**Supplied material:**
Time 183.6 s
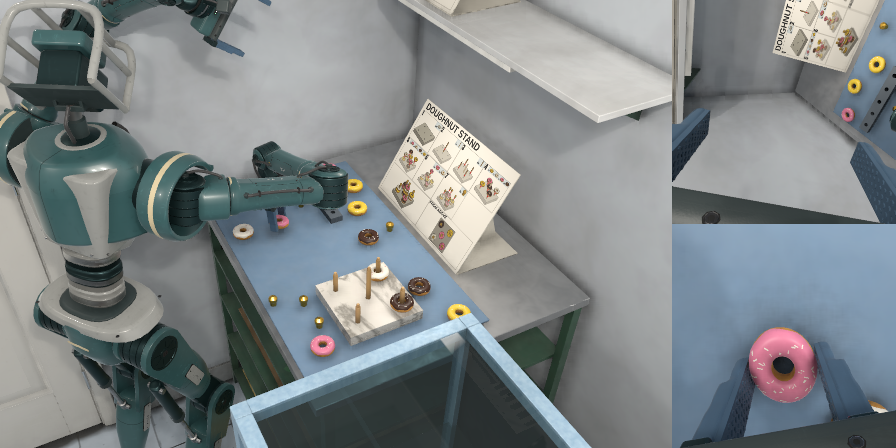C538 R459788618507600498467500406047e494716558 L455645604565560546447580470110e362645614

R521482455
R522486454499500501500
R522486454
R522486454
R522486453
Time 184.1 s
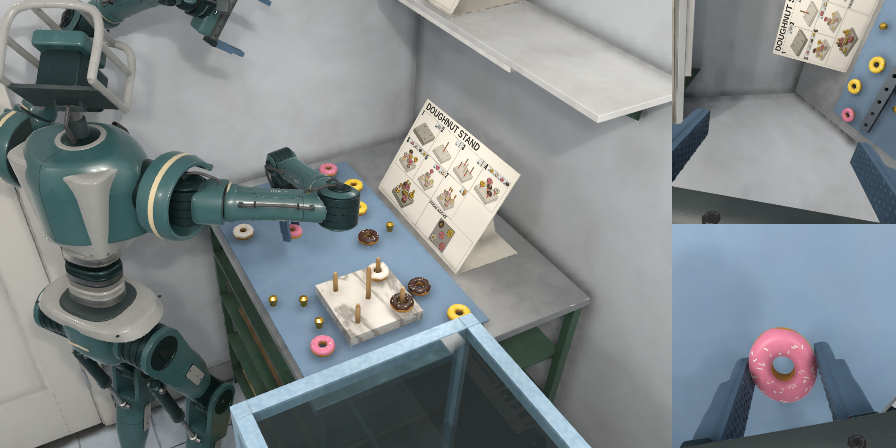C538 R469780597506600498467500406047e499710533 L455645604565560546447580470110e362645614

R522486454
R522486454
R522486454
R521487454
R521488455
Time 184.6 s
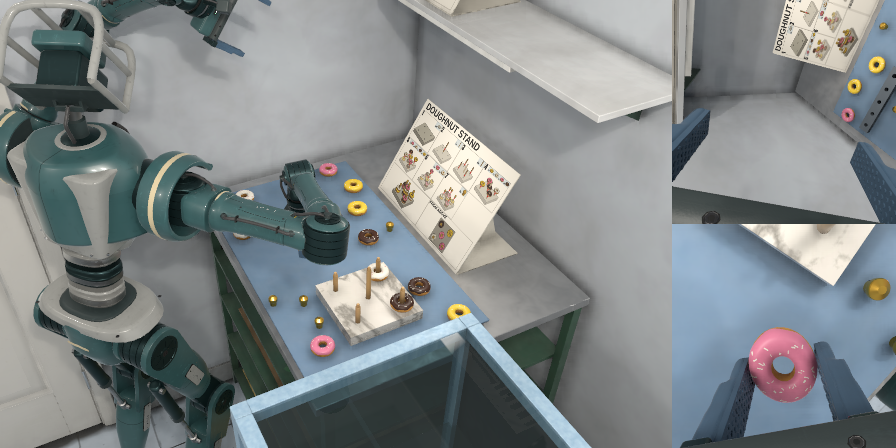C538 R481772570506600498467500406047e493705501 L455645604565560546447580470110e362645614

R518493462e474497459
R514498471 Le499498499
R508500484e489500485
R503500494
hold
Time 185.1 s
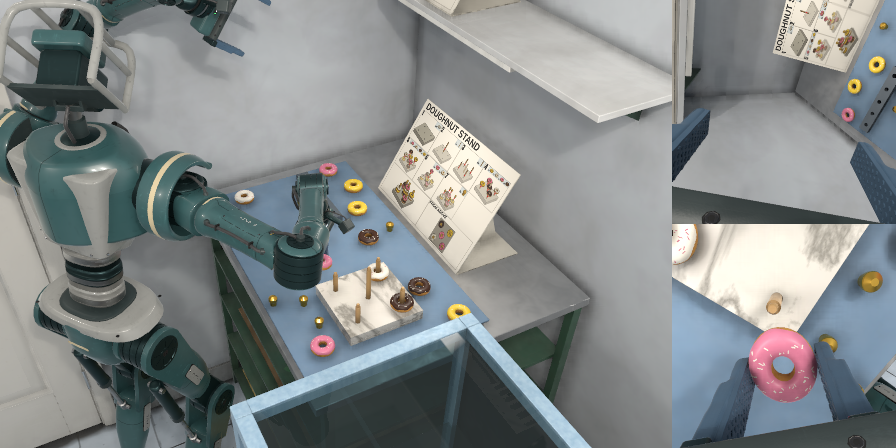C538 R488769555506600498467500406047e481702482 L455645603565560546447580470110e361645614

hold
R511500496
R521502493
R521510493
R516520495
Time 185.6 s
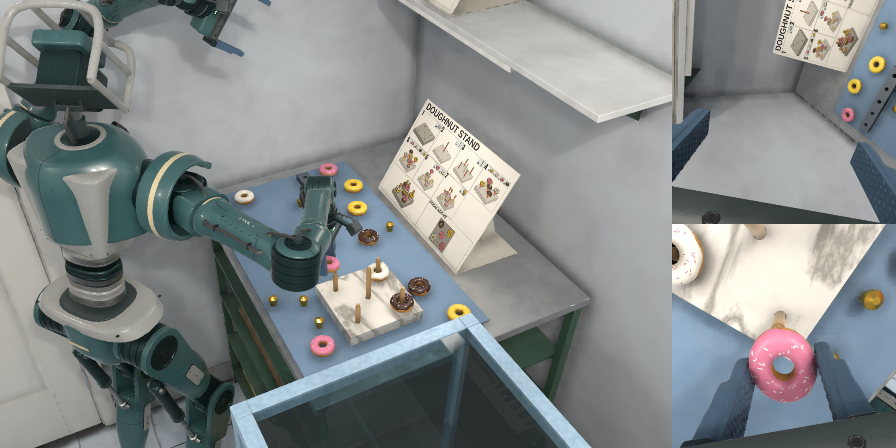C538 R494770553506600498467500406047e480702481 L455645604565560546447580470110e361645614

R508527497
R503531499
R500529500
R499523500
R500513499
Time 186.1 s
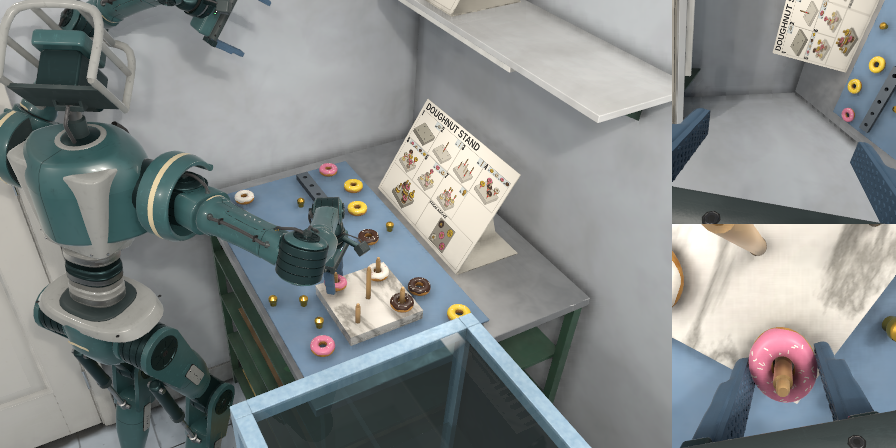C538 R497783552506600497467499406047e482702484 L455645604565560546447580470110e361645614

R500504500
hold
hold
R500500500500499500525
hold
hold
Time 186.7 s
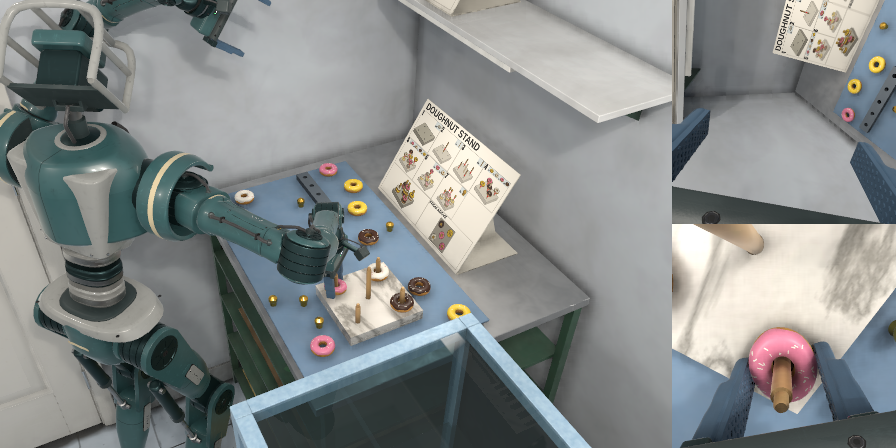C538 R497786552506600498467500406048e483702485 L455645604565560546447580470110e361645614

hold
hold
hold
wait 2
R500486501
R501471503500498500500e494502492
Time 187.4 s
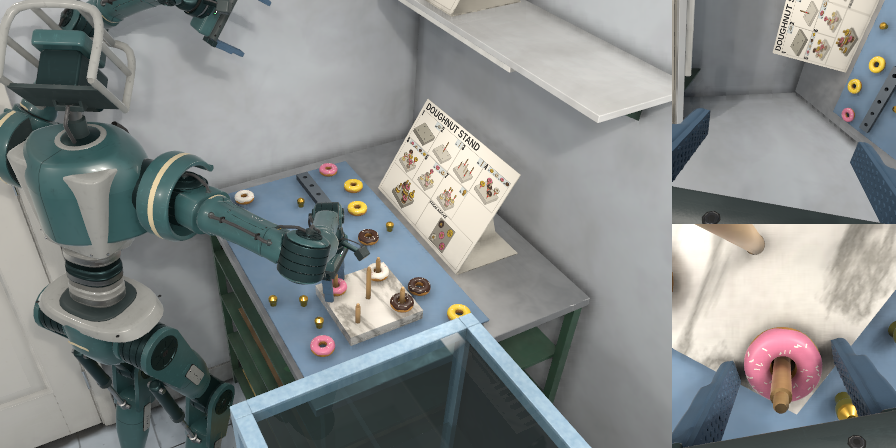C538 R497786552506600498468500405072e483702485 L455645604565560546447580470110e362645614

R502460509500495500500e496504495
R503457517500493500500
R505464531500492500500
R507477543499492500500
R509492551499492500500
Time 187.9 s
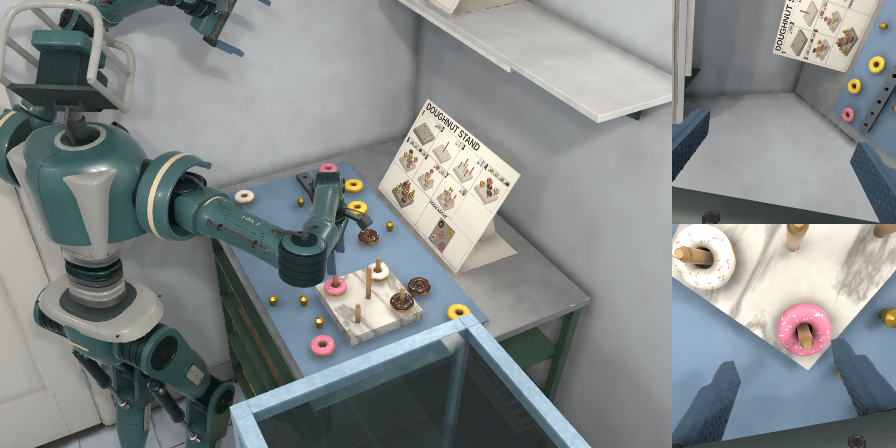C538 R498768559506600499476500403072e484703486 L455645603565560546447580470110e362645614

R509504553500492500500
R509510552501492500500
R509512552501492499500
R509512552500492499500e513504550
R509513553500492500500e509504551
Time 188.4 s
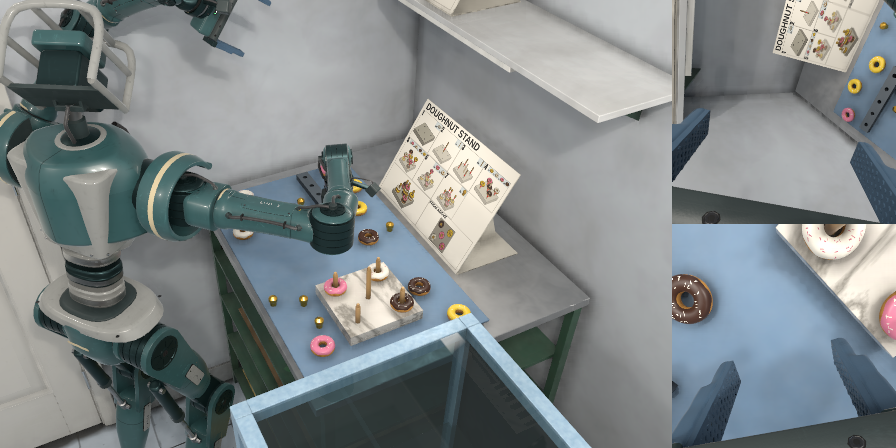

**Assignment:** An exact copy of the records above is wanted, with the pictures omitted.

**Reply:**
Time 183.6 s
C538 R459788618507600498467500406047e494716558 L455645604565560546447580470110e362645614

R521482455
R522486454499500501500
R522486454
R522486454
R522486453
Time 184.1 s
C538 R469780597506600498467500406047e499710533 L455645604565560546447580470110e362645614

R522486454
R522486454
R522486454
R521487454
R521488455
Time 184.6 s
C538 R481772570506600498467500406047e493705501 L455645604565560546447580470110e362645614

R518493462e474497459
R514498471 Le499498499
R508500484e489500485
R503500494
hold
Time 185.1 s
C538 R488769555506600498467500406047e481702482 L455645603565560546447580470110e361645614

hold
R511500496
R521502493
R521510493
R516520495
Time 185.6 s
C538 R494770553506600498467500406047e480702481 L455645604565560546447580470110e361645614

R508527497
R503531499
R500529500
R499523500
R500513499
Time 186.1 s
C538 R497783552506600497467499406047e482702484 L455645604565560546447580470110e361645614

R500504500
hold
hold
R500500500500499500525
hold
hold
Time 186.7 s
C538 R497786552506600498467500406048e483702485 L455645604565560546447580470110e361645614

hold
hold
hold
wait 2
R500486501
R501471503500498500500e494502492
Time 187.4 s
C538 R497786552506600498468500405072e483702485 L455645604565560546447580470110e362645614

R502460509500495500500e496504495
R503457517500493500500
R505464531500492500500
R507477543499492500500
R509492551499492500500
Time 187.9 s
C538 R498768559506600499476500403072e484703486 L455645603565560546447580470110e362645614

R509504553500492500500
R509510552501492500500
R509512552501492499500
R509512552500492499500e513504550
R509513553500492500500e509504551
Time 188.4 s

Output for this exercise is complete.